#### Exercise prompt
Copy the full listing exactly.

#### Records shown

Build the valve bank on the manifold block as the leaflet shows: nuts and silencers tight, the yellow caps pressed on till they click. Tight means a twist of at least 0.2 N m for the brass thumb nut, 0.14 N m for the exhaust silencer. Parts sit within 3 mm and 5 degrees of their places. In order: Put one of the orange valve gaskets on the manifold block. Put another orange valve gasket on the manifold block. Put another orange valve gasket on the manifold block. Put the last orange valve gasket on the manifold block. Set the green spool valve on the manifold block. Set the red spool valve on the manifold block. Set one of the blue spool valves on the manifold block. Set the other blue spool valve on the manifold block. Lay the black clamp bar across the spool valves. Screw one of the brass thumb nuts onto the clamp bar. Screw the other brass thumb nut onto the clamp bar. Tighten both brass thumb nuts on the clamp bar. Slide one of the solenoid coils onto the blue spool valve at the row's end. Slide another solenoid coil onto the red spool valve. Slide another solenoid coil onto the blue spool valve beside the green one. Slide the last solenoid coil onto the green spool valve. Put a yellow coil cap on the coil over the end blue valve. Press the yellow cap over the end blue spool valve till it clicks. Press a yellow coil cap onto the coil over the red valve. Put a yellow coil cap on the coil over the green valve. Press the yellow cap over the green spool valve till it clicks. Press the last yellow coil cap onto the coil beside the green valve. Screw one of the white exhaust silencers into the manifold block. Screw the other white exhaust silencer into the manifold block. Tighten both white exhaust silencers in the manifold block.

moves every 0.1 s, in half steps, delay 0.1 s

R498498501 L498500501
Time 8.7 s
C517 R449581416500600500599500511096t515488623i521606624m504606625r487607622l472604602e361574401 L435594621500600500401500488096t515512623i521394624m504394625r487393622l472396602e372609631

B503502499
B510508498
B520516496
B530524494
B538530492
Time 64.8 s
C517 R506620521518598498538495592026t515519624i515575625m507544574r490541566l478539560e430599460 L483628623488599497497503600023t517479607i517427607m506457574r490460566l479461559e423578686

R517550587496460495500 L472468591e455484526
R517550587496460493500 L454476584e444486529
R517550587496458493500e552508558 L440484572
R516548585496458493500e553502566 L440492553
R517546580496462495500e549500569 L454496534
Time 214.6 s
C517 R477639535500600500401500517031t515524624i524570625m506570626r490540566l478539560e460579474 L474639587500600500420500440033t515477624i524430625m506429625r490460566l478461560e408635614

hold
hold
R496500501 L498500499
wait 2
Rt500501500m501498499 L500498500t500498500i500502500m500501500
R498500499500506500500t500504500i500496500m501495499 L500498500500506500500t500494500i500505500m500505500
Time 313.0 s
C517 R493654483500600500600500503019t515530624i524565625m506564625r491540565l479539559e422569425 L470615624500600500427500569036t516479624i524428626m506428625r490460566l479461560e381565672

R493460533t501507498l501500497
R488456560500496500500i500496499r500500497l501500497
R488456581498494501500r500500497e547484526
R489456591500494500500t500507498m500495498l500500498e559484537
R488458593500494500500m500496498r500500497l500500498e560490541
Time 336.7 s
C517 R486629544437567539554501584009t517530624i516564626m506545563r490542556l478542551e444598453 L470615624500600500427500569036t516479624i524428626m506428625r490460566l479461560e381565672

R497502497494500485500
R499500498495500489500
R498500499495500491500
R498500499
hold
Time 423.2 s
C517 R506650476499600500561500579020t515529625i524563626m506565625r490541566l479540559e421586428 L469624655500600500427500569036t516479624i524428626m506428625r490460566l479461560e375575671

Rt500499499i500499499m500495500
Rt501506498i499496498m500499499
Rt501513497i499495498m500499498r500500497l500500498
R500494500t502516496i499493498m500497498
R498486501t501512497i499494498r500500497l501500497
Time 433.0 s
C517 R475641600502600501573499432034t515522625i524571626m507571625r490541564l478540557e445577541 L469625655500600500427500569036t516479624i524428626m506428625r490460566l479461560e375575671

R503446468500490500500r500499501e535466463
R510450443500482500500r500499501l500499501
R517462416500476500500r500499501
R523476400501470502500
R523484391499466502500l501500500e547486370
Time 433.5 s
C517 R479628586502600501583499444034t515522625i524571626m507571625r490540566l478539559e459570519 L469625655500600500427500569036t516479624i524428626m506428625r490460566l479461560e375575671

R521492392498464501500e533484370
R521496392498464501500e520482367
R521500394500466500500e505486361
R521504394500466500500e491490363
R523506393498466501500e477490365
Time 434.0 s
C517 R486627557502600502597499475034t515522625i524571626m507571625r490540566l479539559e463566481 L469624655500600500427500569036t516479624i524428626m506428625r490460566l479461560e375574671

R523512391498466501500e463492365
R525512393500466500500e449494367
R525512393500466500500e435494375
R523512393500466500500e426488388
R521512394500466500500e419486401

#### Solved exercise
Build the valve bank on the manifold block as the leaflet shows: nuts and silencers tight, the yellow caps pressed on till they click. Tight means a twist of at least 0.2 N m for the brass thumb nut, 0.14 N m for the exhaust silencer. Parts sit within 3 mm and 5 degrees of their places. In order: Put one of the orange valve gaskets on the manifold block. Put another orange valve gasket on the manifold block. Put another orange valve gasket on the manifold block. Put the last orange valve gasket on the manifold block. Set the green spool valve on the manifold block. Set the red spool valve on the manifold block. Set one of the blue spool valves on the manifold block. Set the other blue spool valve on the manifold block. Lay the black clamp bar across the spool valves. Screw one of the brass thumb nuts onto the clamp bar. Screw the other brass thumb nut onto the clamp bar. Tighten both brass thumb nuts on the clamp bar. Slide one of the solenoid coils onto the blue spool valve at the row's end. Slide another solenoid coil onto the red spool valve. Slide another solenoid coil onto the blue spool valve beside the green one. Slide the last solenoid coil onto the green spool valve. Put a yellow coil cap on the coil over the end blue valve. Press the yellow cap over the end blue spool valve till it clicks. Press a yellow coil cap onto the coil over the red valve. Put a yellow coil cap on the coil over the green valve. Press the yellow cap over the green spool valve till it clicks. Press the last yellow coil cap onto the coil beside the green valve. Screw one of the white exhaust silencers into the manifold block. Screw the other white exhaust silencer into the manifold block. Tighten both white exhaust silencers in the manifold block.

moves every 0.1 s, in half steps, delay 0.1 s

R498498501 L498500501
Time 8.7 s
C517 R449581416500600500599500511096t515488623i521606624m504606625r487607622l472604602e361574401 L435594621500600500401500488096t515512623i521394624m504394625r487393622l472396602e372609631

B503502499
B510508498
B520516496
B530524494
B538530492
Time 64.8 s
C517 R506620521518598498538495592026t515519624i515575625m507544574r490541566l478539560e430599460 L483628623488599497497503600023t517479607i517427607m506457574r490460566l479461559e423578686

R517550587496460495500 L472468591e455484526
R517550587496460493500 L454476584e444486529
R517550587496458493500e552508558 L440484572
R516548585496458493500e553502566 L440492553
R517546580496462495500e549500569 L454496534
Time 214.6 s
C517 R477639535500600500401500517031t515524624i524570625m506570626r490540566l478539560e460579474 L474639587500600500420500440033t515477624i524430625m506429625r490460566l478461560e408635614

hold
hold
R496500501 L498500499
wait 2
Rt500501500m501498499 L500498500t500498500i500502500m500501500
R498500499500506500500t500504500i500496500m501495499 L500498500500506500500t500494500i500505500m500505500
Time 313.0 s
C517 R493654483500600500600500503019t515530624i524565625m506564625r491540565l479539559e422569425 L470615624500600500427500569036t516479624i524428626m506428625r490460566l479461560e381565672

R493460533t501507498l501500497
R488456560500496500500i500496499r500500497l501500497
R488456581498494501500r500500497e547484526
R489456591500494500500t500507498m500495498l500500498e559484537
R488458593500494500500m500496498r500500497l500500498e560490541
Time 336.7 s
C517 R486629544437567539554501584009t517530624i516564626m506545563r490542556l478542551e444598453 L470615624500600500427500569036t516479624i524428626m506428625r490460566l479461560e381565672

R497502497494500485500
R499500498495500489500
R498500499495500491500
R498500499
hold
Time 423.2 s
C517 R506650476499600500561500579020t515529625i524563626m506565625r490541566l479540559e421586428 L469624655500600500427500569036t516479624i524428626m506428625r490460566l479461560e375575671

Rt500499499i500499499m500495500
Rt501506498i499496498m500499499
Rt501513497i499495498m500499498r500500497l500500498
R500494500t502516496i499493498m500497498
R498486501t501512497i499494498r500500497l501500497
Time 433.0 s
C517 R475641600502600501573499432034t515522625i524571626m507571625r490541564l478540557e445577541 L469625655500600500427500569036t516479624i524428626m506428625r490460566l479461560e375575671

R503446468500490500500r500499501e535466463
R510450443500482500500r500499501l500499501
R517462416500476500500r500499501
R523476400501470502500
R523484391499466502500l501500500e547486370
Time 433.5 s
C517 R479628586502600501583499444034t515522625i524571626m507571625r490540566l478539559e459570519 L469625655500600500427500569036t516479624i524428626m506428625r490460566l479461560e375575671

R521492392498464501500e533484370
R521496392498464501500e520482367
R521500394500466500500e505486361
R521504394500466500500e491490363
R523506393498466501500e477490365
Time 434.0 s
C517 R486627557502600502597499475034t515522625i524571626m507571625r490540566l479539559e463566481 L469624655500600500427500569036t516479624i524428626m506428625r490460566l479461560e375574671

R523512391498466501500e463492365
R525512393500466500500e449494367
R525512393500466500500e435494375
R523512393500466500500e426488388
R521512394500466500500e419486401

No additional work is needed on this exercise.